Enquanto ele dirigia pelas ruas desertas àquela hora da noite, Adriana observou a simpática arquitetura antiga de Lisiantos, com suas casinhas alemãs que lembravam os Alpes, as poucas pessoas nas calçadas bem limpas e o asseio geral do município que se intitulava a Terra Da Fertilidade. Banners de exposições e feiras de flores — especialmente lisiantos — apareciam em paradas de ônibus, vitrines de bancas de jornais e anúncios em cabines de telefones públicos. A não ser o ronco baixo do motor do carro deles, ou o miado preguiçoso de um gato vadio, nenhum som era ouvido nas ruas limpas e desertas da cidade.

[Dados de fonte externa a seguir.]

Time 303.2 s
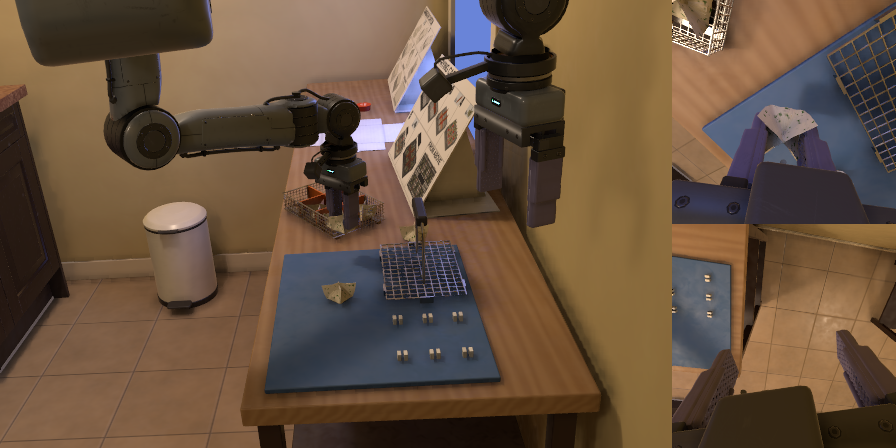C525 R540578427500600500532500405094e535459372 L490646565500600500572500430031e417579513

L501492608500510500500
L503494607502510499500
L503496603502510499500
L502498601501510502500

Adriana quase sentiu falta de Porto Alegre, do latido dos cães de rua, das sirenes policiais que soavam de madrugada, do som de buzinas irritadas e de alguma música alta ao longe. Lisiantos, assim como a maior parte das cidades serranas que, segundo os jornais, eram reconhecidas por serem um pedaço da Europa no Brasil, parecia... morta. Se não fosse por um ou outro casal apaixonado andando de mãos dadas nas calçadas, ou dois ou três adolescentes encurvados bebendo cervejas baratas, nada perturbaria o silêncio da noite de Lisiantos.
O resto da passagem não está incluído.